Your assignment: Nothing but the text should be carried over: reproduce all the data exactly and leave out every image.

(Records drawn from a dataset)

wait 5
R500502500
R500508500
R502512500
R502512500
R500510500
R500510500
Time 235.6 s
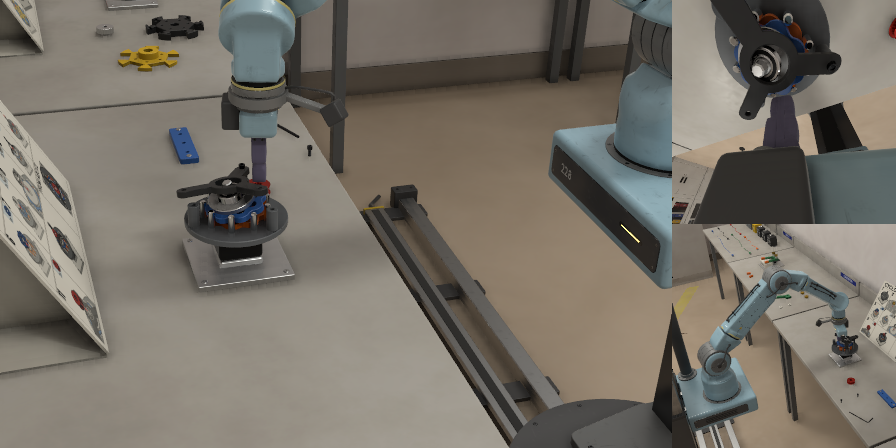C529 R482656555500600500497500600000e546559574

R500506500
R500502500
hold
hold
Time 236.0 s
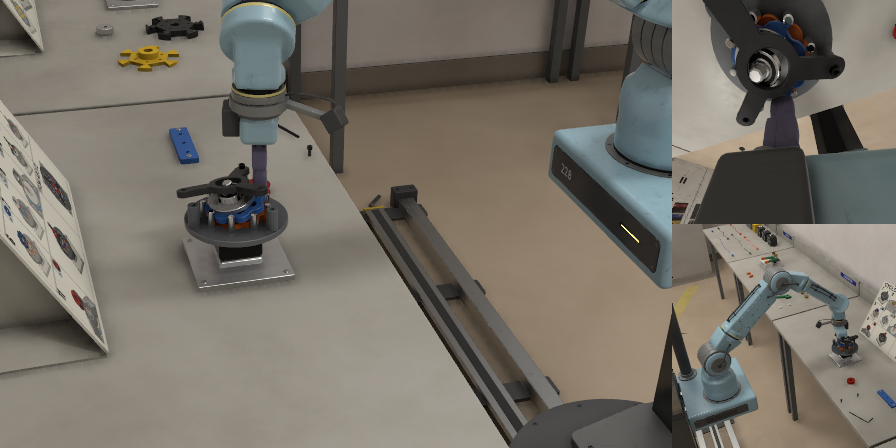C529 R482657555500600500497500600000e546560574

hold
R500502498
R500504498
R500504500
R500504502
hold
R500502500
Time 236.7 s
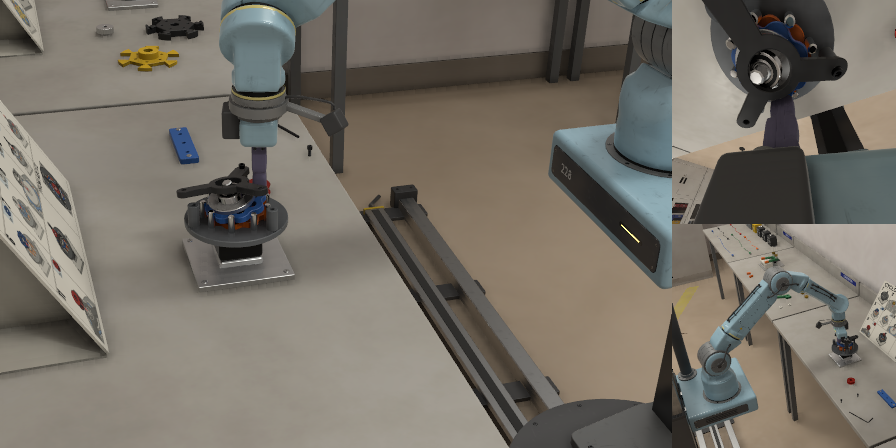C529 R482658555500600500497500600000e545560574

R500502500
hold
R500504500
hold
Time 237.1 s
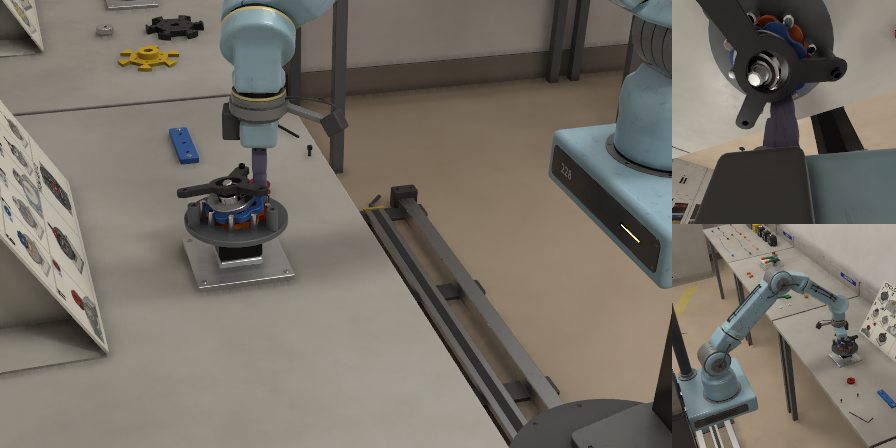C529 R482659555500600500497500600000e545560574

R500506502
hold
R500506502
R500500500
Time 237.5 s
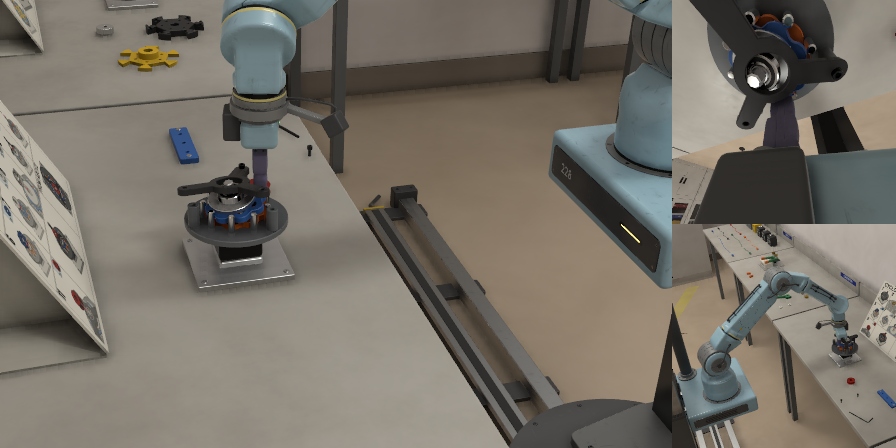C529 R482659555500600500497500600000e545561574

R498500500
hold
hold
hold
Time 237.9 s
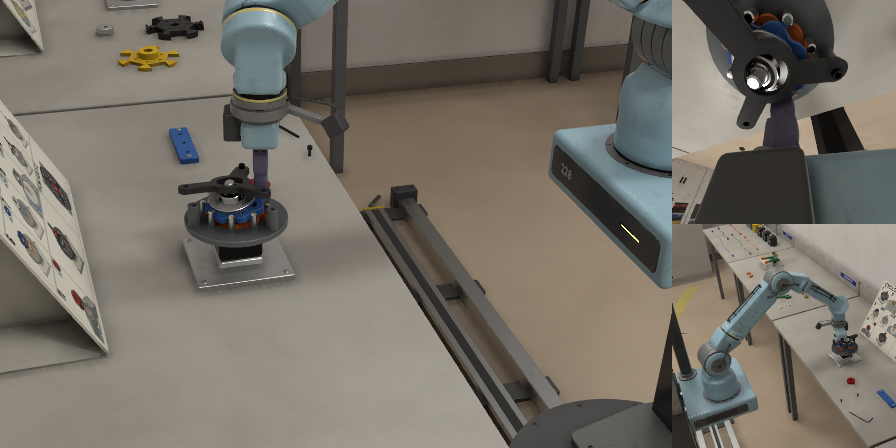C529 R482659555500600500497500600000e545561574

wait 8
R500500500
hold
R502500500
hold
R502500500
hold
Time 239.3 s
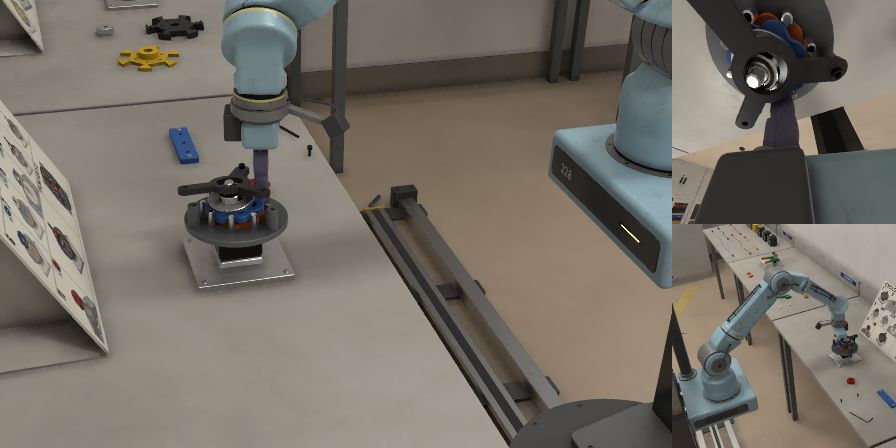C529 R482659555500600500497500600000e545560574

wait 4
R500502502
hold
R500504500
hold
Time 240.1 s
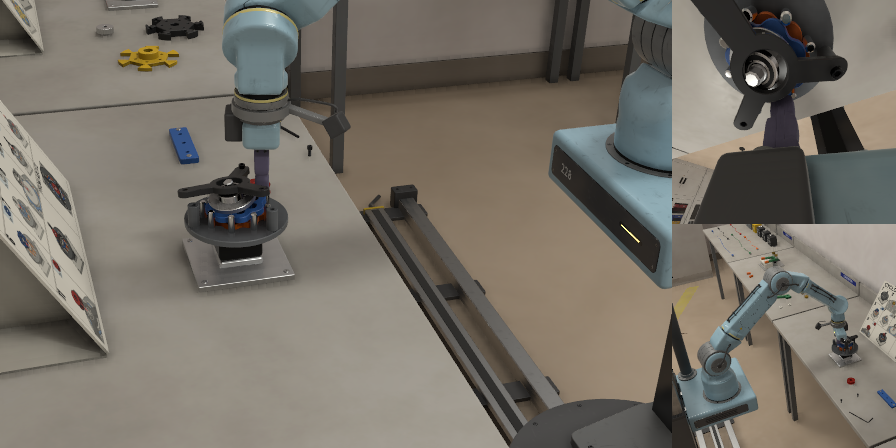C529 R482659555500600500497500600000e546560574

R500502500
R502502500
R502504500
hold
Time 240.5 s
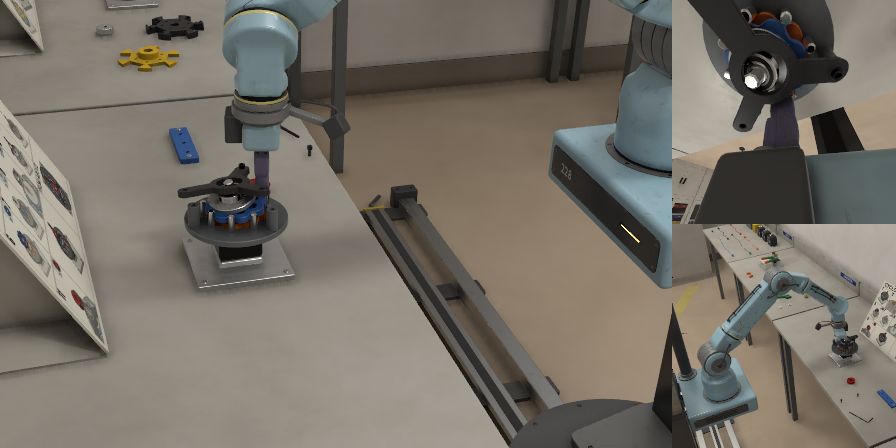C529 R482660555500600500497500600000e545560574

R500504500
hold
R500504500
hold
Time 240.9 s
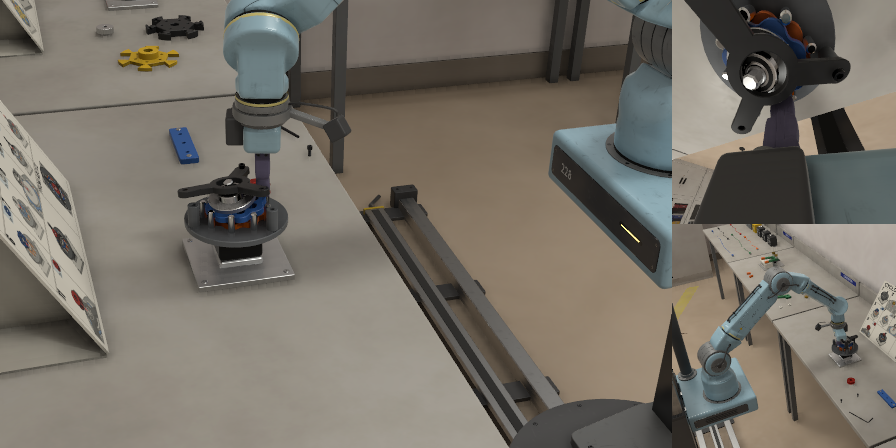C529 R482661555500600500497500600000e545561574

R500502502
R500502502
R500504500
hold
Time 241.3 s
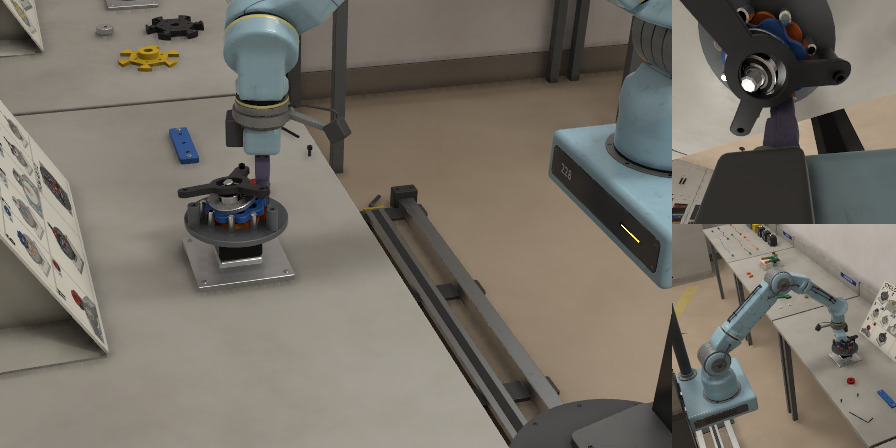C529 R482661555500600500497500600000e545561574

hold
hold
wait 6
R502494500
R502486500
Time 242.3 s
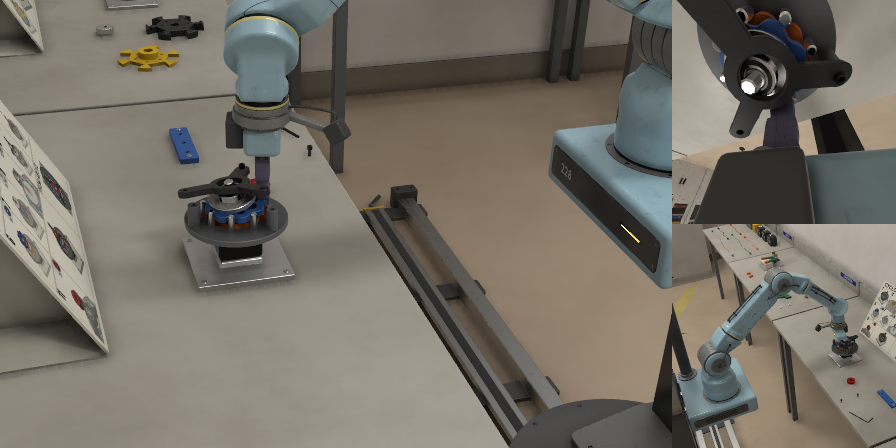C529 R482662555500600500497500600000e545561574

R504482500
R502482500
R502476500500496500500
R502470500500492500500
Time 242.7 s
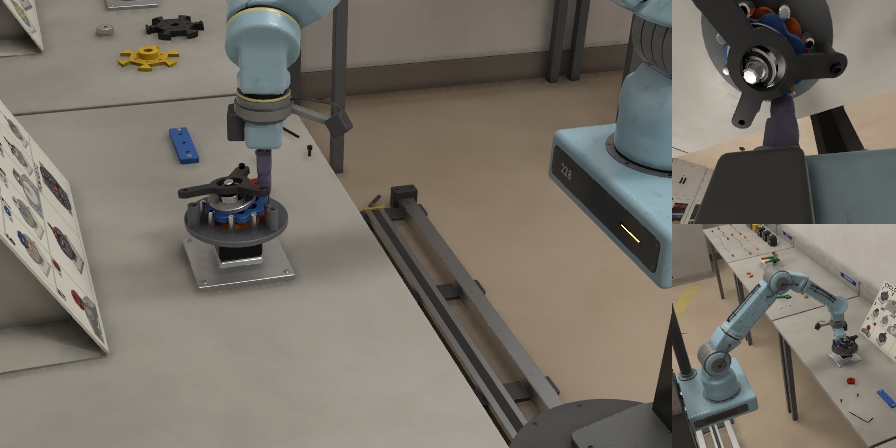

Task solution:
wait 5
R500502500
R500508500
R502512500
R502512500
R500510500
R500510500
Time 235.6 s
C529 R482656555500600500497500600000e546559574

R500506500
R500502500
hold
hold
Time 236.0 s
C529 R482657555500600500497500600000e546560574

hold
R500502498
R500504498
R500504500
R500504502
hold
R500502500
Time 236.7 s
C529 R482658555500600500497500600000e545560574

R500502500
hold
R500504500
hold
Time 237.1 s
C529 R482659555500600500497500600000e545560574

R500506502
hold
R500506502
R500500500
Time 237.5 s
C529 R482659555500600500497500600000e545561574

R498500500
hold
hold
hold
Time 237.9 s
C529 R482659555500600500497500600000e545561574

wait 8
R500500500
hold
R502500500
hold
R502500500
hold
Time 239.3 s
C529 R482659555500600500497500600000e545560574

wait 4
R500502502
hold
R500504500
hold
Time 240.1 s
C529 R482659555500600500497500600000e546560574

R500502500
R502502500
R502504500
hold
Time 240.5 s
C529 R482660555500600500497500600000e545560574

R500504500
hold
R500504500
hold
Time 240.9 s
C529 R482661555500600500497500600000e545561574

R500502502
R500502502
R500504500
hold
Time 241.3 s
C529 R482661555500600500497500600000e545561574

hold
hold
wait 6
R502494500
R502486500
Time 242.3 s
C529 R482662555500600500497500600000e545561574

R504482500
R502482500
R502476500500496500500
R502470500500492500500
Time 242.7 s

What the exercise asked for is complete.